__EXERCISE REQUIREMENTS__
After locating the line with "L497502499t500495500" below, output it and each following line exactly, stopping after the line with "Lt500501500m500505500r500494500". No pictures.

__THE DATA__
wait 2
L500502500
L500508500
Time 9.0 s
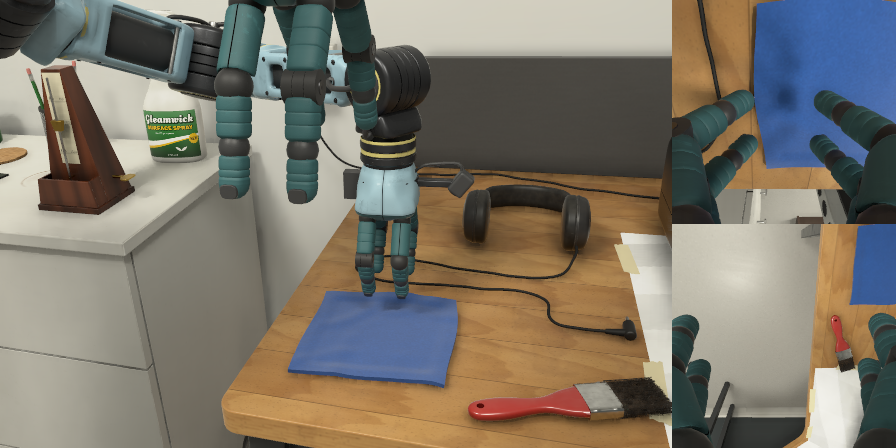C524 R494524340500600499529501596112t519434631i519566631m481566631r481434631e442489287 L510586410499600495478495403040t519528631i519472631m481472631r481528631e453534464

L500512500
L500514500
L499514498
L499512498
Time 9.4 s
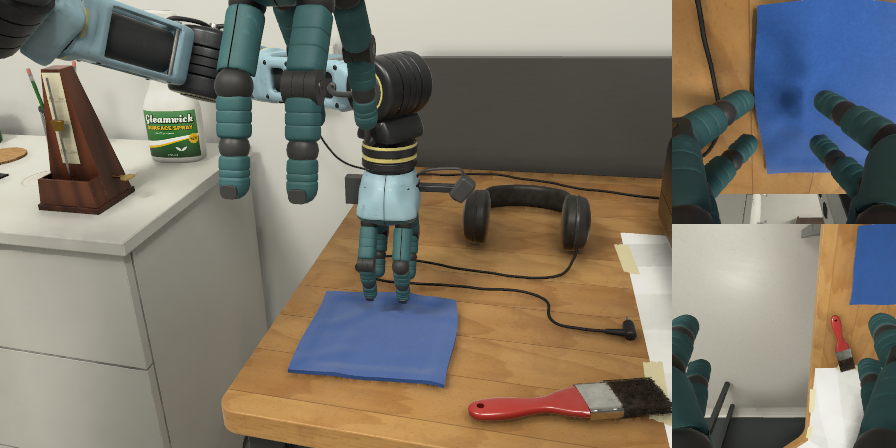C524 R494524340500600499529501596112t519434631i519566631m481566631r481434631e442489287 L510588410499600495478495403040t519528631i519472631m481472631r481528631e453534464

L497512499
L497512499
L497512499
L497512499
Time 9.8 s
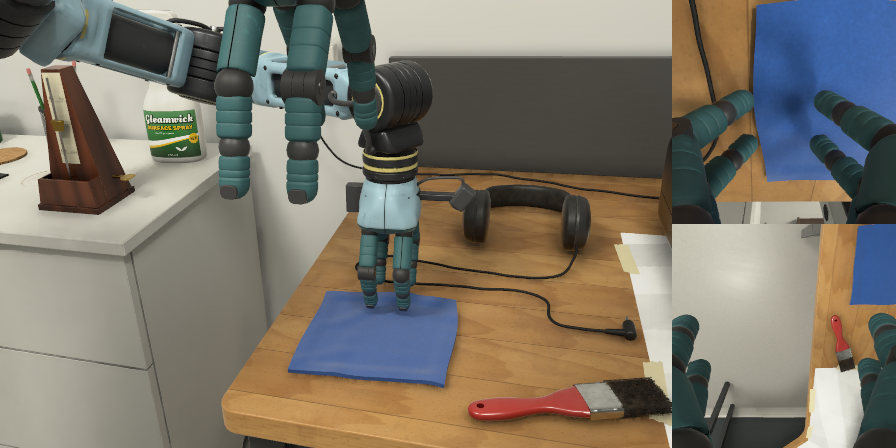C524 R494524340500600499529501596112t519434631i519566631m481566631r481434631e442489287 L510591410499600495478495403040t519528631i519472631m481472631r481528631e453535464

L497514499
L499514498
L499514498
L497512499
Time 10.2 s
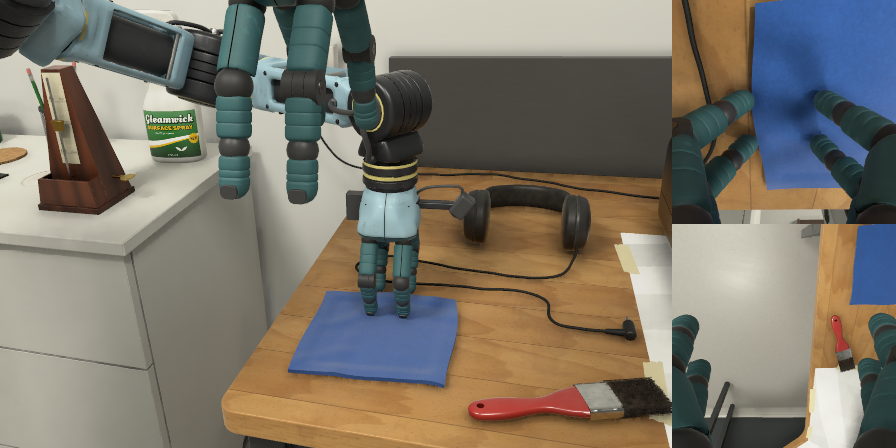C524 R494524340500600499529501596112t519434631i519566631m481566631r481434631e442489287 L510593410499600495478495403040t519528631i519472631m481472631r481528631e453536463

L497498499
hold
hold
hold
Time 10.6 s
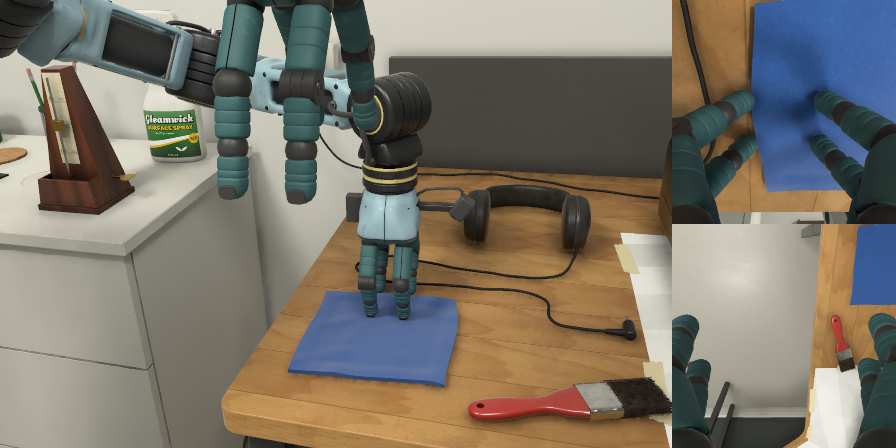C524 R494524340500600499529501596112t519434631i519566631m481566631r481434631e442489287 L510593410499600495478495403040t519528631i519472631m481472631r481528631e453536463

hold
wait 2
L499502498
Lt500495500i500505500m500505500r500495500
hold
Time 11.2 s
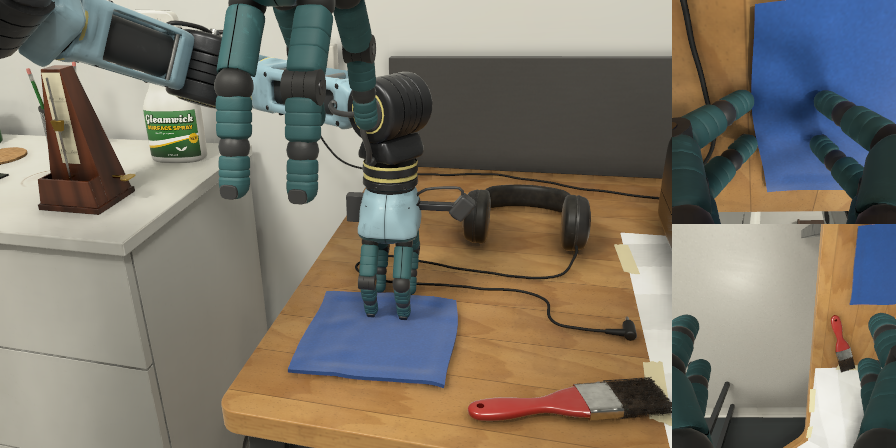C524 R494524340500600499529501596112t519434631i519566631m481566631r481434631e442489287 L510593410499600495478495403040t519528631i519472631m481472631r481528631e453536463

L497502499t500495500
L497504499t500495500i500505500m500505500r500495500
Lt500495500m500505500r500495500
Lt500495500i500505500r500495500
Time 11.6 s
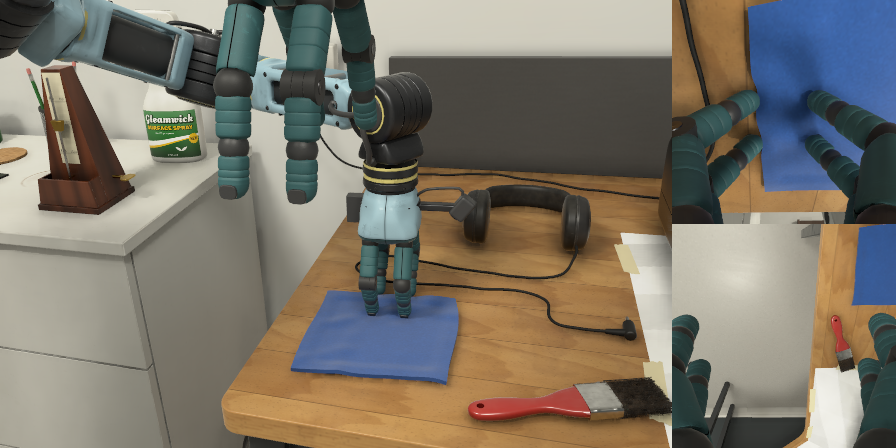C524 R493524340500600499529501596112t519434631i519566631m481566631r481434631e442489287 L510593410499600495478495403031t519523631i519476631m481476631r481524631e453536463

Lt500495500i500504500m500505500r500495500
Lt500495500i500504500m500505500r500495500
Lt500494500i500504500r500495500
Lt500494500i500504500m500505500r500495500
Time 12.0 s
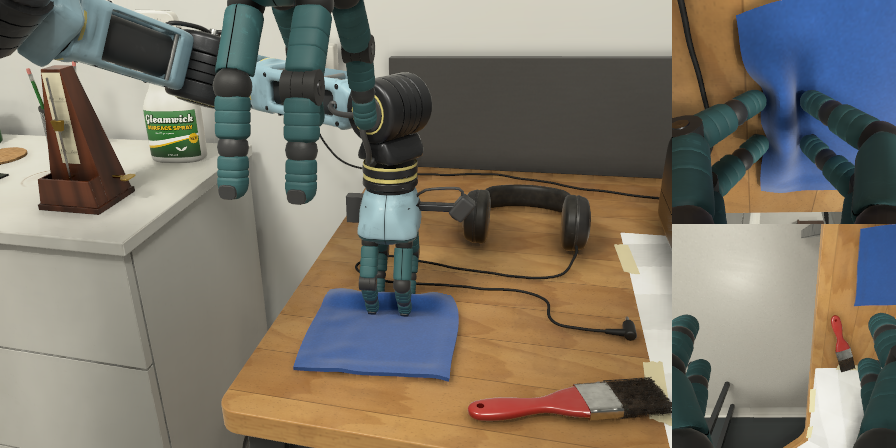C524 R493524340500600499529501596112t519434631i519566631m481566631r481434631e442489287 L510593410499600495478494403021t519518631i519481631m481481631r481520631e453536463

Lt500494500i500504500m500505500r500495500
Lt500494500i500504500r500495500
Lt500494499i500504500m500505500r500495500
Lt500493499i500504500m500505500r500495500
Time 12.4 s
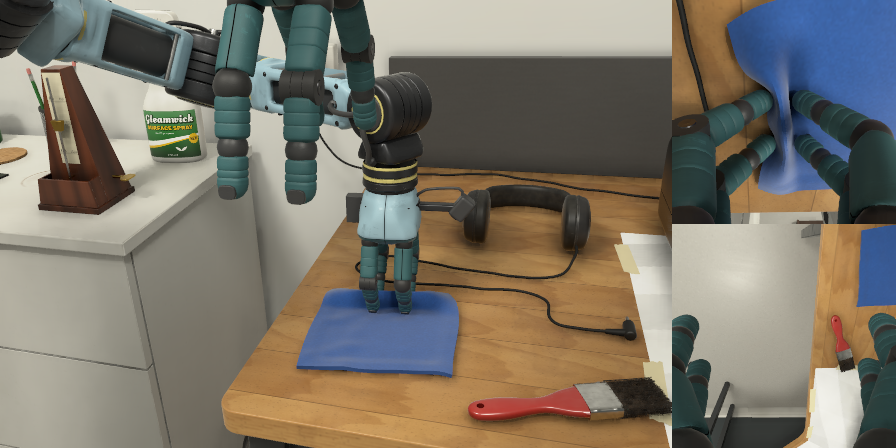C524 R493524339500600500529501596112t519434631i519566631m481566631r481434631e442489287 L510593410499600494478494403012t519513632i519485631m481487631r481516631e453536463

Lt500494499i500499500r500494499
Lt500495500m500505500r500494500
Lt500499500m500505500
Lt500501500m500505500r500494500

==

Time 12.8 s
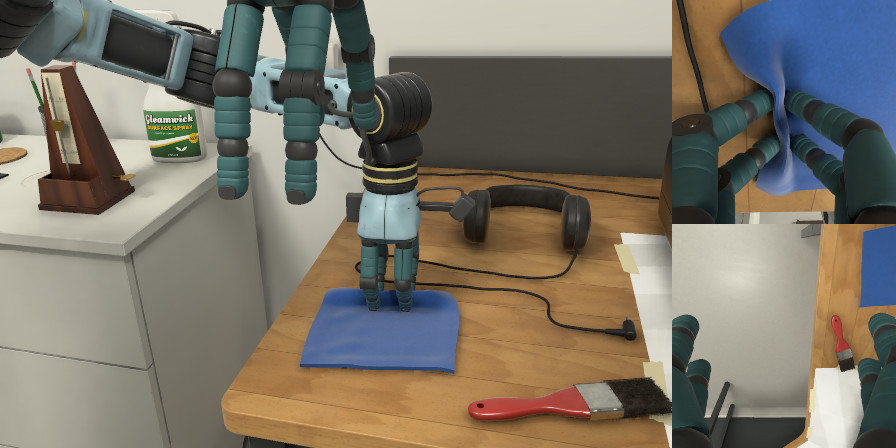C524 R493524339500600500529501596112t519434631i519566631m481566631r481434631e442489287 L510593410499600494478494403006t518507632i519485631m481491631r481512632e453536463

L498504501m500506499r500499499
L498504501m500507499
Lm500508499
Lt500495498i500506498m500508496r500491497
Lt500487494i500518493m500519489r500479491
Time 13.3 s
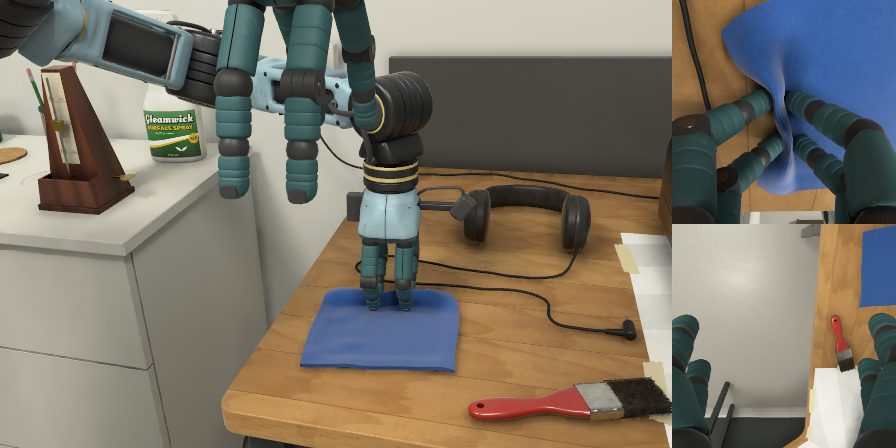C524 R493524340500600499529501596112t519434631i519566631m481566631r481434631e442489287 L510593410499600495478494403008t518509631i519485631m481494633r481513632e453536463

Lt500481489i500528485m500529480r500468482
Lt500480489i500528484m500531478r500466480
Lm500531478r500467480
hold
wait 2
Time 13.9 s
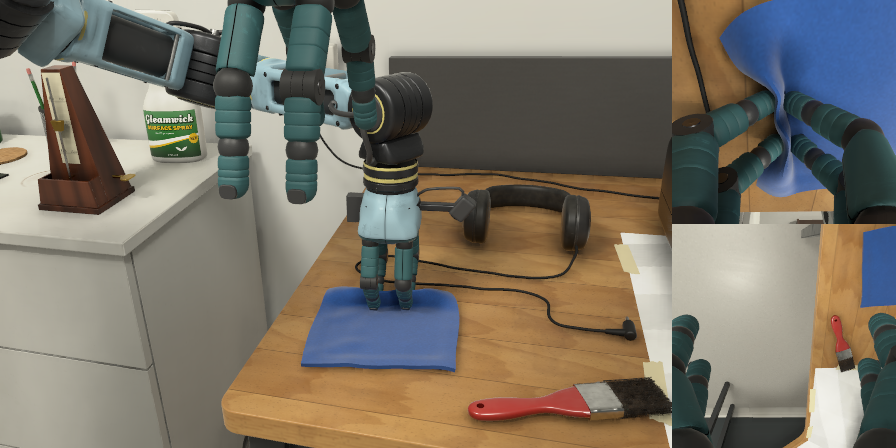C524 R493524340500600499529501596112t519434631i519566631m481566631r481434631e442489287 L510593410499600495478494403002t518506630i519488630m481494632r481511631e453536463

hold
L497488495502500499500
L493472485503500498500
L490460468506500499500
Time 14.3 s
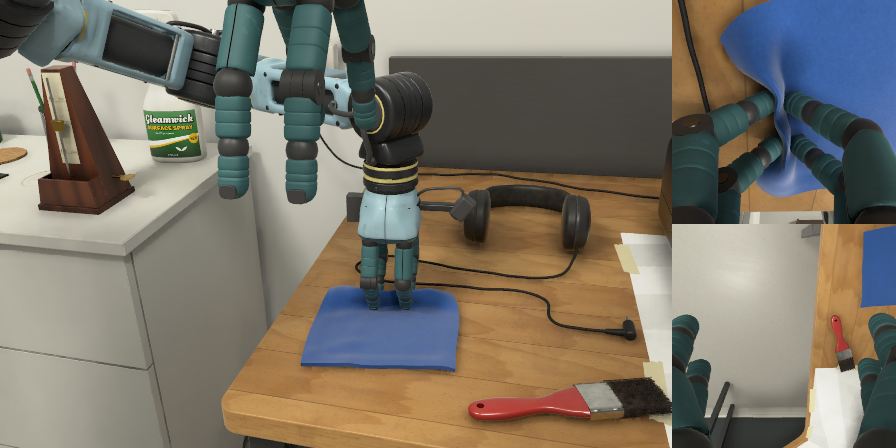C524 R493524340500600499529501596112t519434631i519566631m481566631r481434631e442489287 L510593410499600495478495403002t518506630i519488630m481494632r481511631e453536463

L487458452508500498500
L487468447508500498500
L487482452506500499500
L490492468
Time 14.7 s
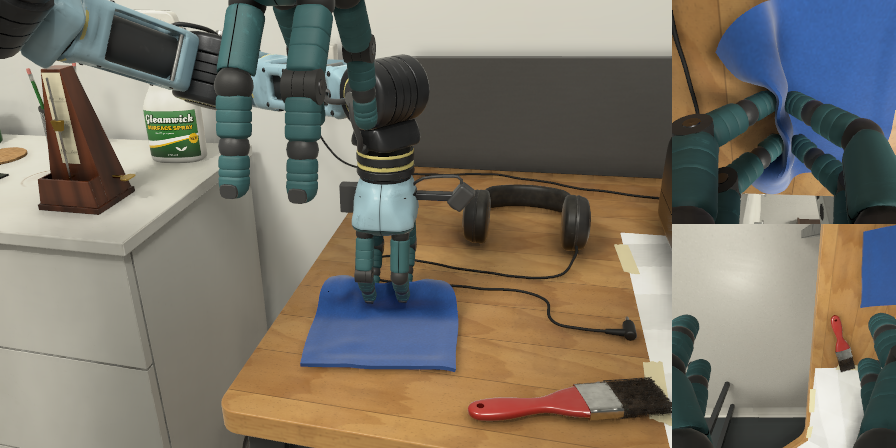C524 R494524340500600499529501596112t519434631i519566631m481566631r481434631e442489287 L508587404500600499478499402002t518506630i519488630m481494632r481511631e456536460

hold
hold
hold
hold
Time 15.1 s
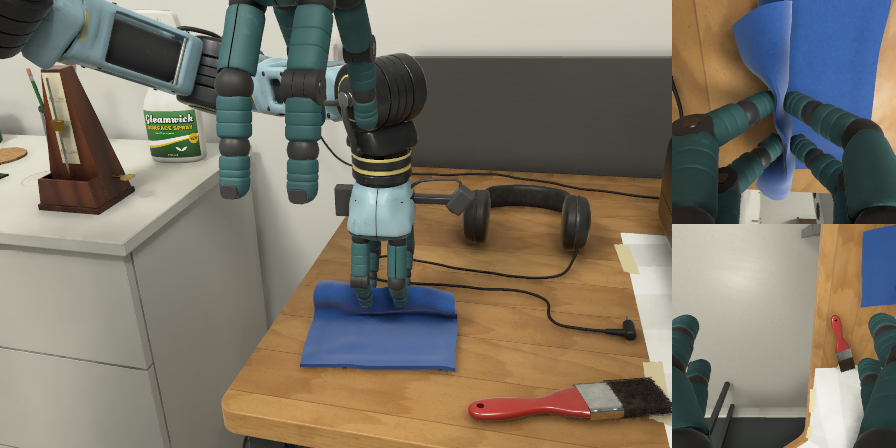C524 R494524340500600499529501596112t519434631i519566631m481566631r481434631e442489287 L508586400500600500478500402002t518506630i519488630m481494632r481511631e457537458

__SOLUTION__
L497502499t500495500
L497504499t500495500i500505500m500505500r500495500
Lt500495500m500505500r500495500
Lt500495500i500505500r500495500
Time 11.6 s
C524 R493524340500600499529501596112t519434631i519566631m481566631r481434631e442489287 L510593410499600495478495403031t519523631i519476631m481476631r481524631e453536463

Lt500495500i500504500m500505500r500495500
Lt500495500i500504500m500505500r500495500
Lt500494500i500504500r500495500
Lt500494500i500504500m500505500r500495500
Time 12.0 s
C524 R493524340500600499529501596112t519434631i519566631m481566631r481434631e442489287 L510593410499600495478494403021t519518631i519481631m481481631r481520631e453536463

Lt500494500i500504500m500505500r500495500
Lt500494500i500504500r500495500
Lt500494499i500504500m500505500r500495500
Lt500493499i500504500m500505500r500495500
Time 12.4 s
C524 R493524339500600500529501596112t519434631i519566631m481566631r481434631e442489287 L510593410499600494478494403012t519513632i519485631m481487631r481516631e453536463

Lt500494499i500499500r500494499
Lt500495500m500505500r500494500
Lt500499500m500505500
Lt500501500m500505500r500494500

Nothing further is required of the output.